Three long blades extended from each of the man's hands, reflecting the early New York sun on their silver surface. Bigby's eyebrow raised and his hands went to his tie again, adjusting the black fabric for need of something to hold. He wasn't afraid of the man by any stretch- not yet at least- but he was concerned about his reputation, so precariously balanced on his every action.
"Let's go down to the business office and talk with Snow."
It was the other man's turn to raise an eyebrow. He paused, then his expression darkened. Bigby was an adept reader of body language and knew what was coming.
Growling, the shorter man charged at Bigby.
Damn mundy… Need to move this somewhere else.
Bigby turned on his heels and ran- which irritated him immensely. He hoped the man- mutie, was it?- wasn't getting the wrong impression of Sheriff Wolf. He settled his internal conflict upon deciding he would prove to this nuisance who was in charge once they were safely out of the mundy's sight. The two men's chase was unnaturally fast, and moments later Bigby sharply turned down an alley in Fabletown. He stopped quickly and spun around, waiting for the man to catch up. He wasn't left waiting but for a few short breaths when the man with the six ominous blades nearly plowed him down.
Like wolves, they slowly circled each other. Bigby broke the silence.
"What the hell is a mutie?"
"How the fuck do you not know? Have you been living in a cave the past few years? You certainly smell like it, asshole."
In response to his question, Bigby allowed his form to change as much as he could without raising hell in the Fable community. His ears became larger, pointed. His teeth lengthened and sharpened and his five o'clock shadow grew out to a length similar to the other man's. His fingernails more closely resembled claws and his eyes were no longer a common brown but a striking yellow.
The shorter man laughed.
Bigby's eyebrow raised in surprise, which did nothing to subdue the man's humor. Underneath the roar of the man's laughter, Bigby heard the soft but angry click of heels worn by a woman on a mission.
Fuck. He looked up at the brick buildings flanking the alleyway and saw a curtain hurriedly pulled across a dirty window. Shit head snitch.
"Bigby!"
The man's laughter subsided. "Bigby? What kind of name is that, bub?" He laughed again.
"Bigby Wolf! What the hell is going on?" Snow stood angrily at the mouth of the alley, her tightly clenched fists resting on her hips, though she found herself wishing they were tightly clenched around someone's throat. She didn't have time for this nonsense. Why couldn't the Fables just keep it together for one single day? Her eyes widened when she noticed the other man's numerous knives.
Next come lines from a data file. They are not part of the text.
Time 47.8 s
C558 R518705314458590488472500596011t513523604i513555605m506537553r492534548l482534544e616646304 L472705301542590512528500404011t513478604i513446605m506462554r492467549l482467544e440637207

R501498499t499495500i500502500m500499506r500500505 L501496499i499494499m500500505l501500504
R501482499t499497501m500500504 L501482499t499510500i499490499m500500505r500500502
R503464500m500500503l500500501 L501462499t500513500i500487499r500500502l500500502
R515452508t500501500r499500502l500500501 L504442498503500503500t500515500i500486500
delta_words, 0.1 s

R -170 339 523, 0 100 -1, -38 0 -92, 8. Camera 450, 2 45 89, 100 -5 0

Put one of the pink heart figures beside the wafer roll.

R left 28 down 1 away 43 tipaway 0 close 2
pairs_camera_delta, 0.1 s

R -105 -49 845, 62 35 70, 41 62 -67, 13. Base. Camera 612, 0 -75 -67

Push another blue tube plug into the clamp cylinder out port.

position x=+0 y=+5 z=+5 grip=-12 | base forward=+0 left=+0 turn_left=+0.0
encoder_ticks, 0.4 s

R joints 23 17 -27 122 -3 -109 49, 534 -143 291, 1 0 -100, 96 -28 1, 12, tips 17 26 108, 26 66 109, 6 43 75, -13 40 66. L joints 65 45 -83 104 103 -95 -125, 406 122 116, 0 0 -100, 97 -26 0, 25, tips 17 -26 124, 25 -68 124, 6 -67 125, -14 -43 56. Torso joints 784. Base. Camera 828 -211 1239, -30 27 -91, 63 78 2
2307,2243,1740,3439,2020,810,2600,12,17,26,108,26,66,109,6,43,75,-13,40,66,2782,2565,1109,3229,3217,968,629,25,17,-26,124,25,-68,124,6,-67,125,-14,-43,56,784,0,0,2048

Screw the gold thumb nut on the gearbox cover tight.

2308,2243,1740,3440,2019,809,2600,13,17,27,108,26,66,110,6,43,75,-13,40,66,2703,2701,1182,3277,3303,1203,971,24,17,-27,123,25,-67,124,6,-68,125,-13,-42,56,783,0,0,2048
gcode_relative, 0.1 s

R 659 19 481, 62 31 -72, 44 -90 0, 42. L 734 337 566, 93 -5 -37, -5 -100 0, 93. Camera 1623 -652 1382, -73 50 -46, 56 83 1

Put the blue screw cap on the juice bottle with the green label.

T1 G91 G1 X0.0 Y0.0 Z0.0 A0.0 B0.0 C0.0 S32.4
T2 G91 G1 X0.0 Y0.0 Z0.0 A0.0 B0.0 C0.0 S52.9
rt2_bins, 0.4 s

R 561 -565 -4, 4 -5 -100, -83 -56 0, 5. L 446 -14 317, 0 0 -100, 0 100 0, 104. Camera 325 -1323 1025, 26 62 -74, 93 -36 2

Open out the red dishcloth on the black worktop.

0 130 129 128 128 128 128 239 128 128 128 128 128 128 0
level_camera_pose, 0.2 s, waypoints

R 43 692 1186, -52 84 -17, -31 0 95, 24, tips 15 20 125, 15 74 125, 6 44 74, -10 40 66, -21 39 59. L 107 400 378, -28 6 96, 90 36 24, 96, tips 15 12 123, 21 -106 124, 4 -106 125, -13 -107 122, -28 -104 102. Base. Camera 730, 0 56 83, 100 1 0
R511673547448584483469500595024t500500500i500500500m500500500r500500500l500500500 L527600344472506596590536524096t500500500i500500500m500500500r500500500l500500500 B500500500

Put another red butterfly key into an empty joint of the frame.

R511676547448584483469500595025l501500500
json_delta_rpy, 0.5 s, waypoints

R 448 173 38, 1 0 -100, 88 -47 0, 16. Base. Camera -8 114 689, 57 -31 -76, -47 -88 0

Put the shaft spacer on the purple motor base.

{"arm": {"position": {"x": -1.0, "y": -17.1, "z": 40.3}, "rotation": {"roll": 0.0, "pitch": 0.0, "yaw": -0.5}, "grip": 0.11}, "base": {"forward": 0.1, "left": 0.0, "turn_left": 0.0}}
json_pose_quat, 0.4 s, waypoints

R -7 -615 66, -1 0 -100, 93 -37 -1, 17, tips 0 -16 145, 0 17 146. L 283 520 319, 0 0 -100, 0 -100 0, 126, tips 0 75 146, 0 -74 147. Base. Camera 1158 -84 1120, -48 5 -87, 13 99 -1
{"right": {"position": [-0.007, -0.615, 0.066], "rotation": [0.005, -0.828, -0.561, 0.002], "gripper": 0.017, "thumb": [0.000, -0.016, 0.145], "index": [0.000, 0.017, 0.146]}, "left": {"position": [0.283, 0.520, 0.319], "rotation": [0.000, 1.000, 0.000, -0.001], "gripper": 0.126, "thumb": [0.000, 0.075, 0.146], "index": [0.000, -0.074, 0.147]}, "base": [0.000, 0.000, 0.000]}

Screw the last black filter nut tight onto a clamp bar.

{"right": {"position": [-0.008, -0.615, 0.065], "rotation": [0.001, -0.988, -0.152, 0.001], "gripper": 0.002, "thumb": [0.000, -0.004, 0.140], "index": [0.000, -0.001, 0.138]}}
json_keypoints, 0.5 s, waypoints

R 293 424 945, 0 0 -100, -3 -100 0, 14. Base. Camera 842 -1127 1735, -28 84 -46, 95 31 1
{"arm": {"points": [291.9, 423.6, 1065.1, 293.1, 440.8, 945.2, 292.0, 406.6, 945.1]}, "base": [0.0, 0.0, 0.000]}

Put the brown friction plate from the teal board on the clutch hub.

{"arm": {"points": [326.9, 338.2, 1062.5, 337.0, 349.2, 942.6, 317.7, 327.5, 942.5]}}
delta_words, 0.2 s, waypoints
Noticing her expression, he retracted his claws and looked at Bigby with amusement. Nearly shame faced at Snow's chastisement, Bigby's wolfish features diminished until he appeared entirely human again.
The man in the flannel's brow had been deeply furrowed in thought. "Bigby Wolf..." he muttered. "Bigby Wolf… Bigby Wolf…" The volume of his voice rose with realization. "Big Bad Wolf…" He looked up in surprise. "Are you shitting me? Are you the Big Bad Wolf? You think I'm just going to believe that?"
Bigby shrugged, amused. A slight smile crossed his tired face until he saw Snow's expression of concern and confusion. "Let's sort this out at the business office. But first, what's your name?"
The shorter man shook his head in humored amazement. "What a fucking crazy day. The name's Logan."